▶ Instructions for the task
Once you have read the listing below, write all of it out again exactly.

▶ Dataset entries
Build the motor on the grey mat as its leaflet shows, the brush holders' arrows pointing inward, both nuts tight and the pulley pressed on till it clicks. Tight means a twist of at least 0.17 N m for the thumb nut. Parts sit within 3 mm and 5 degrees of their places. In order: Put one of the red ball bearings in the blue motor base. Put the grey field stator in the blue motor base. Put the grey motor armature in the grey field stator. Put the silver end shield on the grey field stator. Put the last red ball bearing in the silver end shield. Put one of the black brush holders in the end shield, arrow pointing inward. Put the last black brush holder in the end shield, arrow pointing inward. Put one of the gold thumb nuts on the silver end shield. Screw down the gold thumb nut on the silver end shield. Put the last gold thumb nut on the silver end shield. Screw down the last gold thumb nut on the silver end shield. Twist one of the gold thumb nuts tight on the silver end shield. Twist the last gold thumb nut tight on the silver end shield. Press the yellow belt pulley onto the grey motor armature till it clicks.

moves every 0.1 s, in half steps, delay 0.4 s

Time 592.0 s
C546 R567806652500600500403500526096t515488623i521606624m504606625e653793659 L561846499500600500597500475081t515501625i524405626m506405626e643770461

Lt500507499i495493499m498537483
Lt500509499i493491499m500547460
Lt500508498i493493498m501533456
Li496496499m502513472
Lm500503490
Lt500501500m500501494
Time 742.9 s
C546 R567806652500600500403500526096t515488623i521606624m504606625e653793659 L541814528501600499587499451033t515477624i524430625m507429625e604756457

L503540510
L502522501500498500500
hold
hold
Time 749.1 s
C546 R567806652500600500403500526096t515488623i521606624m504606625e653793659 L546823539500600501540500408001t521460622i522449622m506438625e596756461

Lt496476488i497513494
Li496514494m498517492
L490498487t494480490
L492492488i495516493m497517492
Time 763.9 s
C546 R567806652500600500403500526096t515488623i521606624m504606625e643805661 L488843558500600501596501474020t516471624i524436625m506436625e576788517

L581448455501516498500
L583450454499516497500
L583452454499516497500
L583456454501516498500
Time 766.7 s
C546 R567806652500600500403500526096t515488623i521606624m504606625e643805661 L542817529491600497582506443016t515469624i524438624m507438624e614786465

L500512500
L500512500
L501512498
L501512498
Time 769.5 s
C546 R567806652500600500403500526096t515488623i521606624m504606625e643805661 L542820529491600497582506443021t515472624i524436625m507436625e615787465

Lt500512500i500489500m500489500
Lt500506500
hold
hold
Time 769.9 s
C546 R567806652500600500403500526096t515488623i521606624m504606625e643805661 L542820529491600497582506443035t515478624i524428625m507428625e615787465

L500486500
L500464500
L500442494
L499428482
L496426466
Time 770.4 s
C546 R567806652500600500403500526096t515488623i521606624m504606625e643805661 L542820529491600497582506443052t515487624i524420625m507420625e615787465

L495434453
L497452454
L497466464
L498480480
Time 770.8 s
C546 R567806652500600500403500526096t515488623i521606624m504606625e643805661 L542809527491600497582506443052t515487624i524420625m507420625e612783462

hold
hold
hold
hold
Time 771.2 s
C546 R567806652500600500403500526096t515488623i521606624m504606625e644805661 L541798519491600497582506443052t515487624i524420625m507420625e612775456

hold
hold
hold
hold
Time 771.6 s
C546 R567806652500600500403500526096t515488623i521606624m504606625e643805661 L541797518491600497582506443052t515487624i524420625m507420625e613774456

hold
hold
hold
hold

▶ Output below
Build the motor on the grey mat as its leaflet shows, the brush holders' arrows pointing inward, both nuts tight and the pulley pressed on till it clicks. Tight means a twist of at least 0.17 N m for the thumb nut. Parts sit within 3 mm and 5 degrees of their places. In order: Put one of the red ball bearings in the blue motor base. Put the grey field stator in the blue motor base. Put the grey motor armature in the grey field stator. Put the silver end shield on the grey field stator. Put the last red ball bearing in the silver end shield. Put one of the black brush holders in the end shield, arrow pointing inward. Put the last black brush holder in the end shield, arrow pointing inward. Put one of the gold thumb nuts on the silver end shield. Screw down the gold thumb nut on the silver end shield. Put the last gold thumb nut on the silver end shield. Screw down the last gold thumb nut on the silver end shield. Twist one of the gold thumb nuts tight on the silver end shield. Twist the last gold thumb nut tight on the silver end shield. Press the yellow belt pulley onto the grey motor armature till it clicks.

moves every 0.1 s, in half steps, delay 0.4 s

Time 592.0 s
C546 R567806652500600500403500526096t515488623i521606624m504606625e653793659 L561846499500600500597500475081t515501625i524405626m506405626e643770461

Lt500507499i495493499m498537483
Lt500509499i493491499m500547460
Lt500508498i493493498m501533456
Li496496499m502513472
Lm500503490
Lt500501500m500501494
Time 742.9 s
C546 R567806652500600500403500526096t515488623i521606624m504606625e653793659 L541814528501600499587499451033t515477624i524430625m507429625e604756457

L503540510
L502522501500498500500
hold
hold
Time 749.1 s
C546 R567806652500600500403500526096t515488623i521606624m504606625e653793659 L546823539500600501540500408001t521460622i522449622m506438625e596756461

Lt496476488i497513494
Li496514494m498517492
L490498487t494480490
L492492488i495516493m497517492
Time 763.9 s
C546 R567806652500600500403500526096t515488623i521606624m504606625e643805661 L488843558500600501596501474020t516471624i524436625m506436625e576788517

L581448455501516498500
L583450454499516497500
L583452454499516497500
L583456454501516498500
Time 766.7 s
C546 R567806652500600500403500526096t515488623i521606624m504606625e643805661 L542817529491600497582506443016t515469624i524438624m507438624e614786465

L500512500
L500512500
L501512498
L501512498
Time 769.5 s
C546 R567806652500600500403500526096t515488623i521606624m504606625e643805661 L542820529491600497582506443021t515472624i524436625m507436625e615787465

Lt500512500i500489500m500489500
Lt500506500
hold
hold
Time 769.9 s
C546 R567806652500600500403500526096t515488623i521606624m504606625e643805661 L542820529491600497582506443035t515478624i524428625m507428625e615787465

L500486500
L500464500
L500442494
L499428482
L496426466
Time 770.4 s
C546 R567806652500600500403500526096t515488623i521606624m504606625e643805661 L542820529491600497582506443052t515487624i524420625m507420625e615787465

L495434453
L497452454
L497466464
L498480480
Time 770.8 s
C546 R567806652500600500403500526096t515488623i521606624m504606625e643805661 L542809527491600497582506443052t515487624i524420625m507420625e612783462

hold
hold
hold
hold
Time 771.2 s
C546 R567806652500600500403500526096t515488623i521606624m504606625e644805661 L541798519491600497582506443052t515487624i524420625m507420625e612775456

hold
hold
hold
hold
Time 771.6 s
C546 R567806652500600500403500526096t515488623i521606624m504606625e643805661 L541797518491600497582506443052t515487624i524420625m507420625e613774456

hold
hold
hold
hold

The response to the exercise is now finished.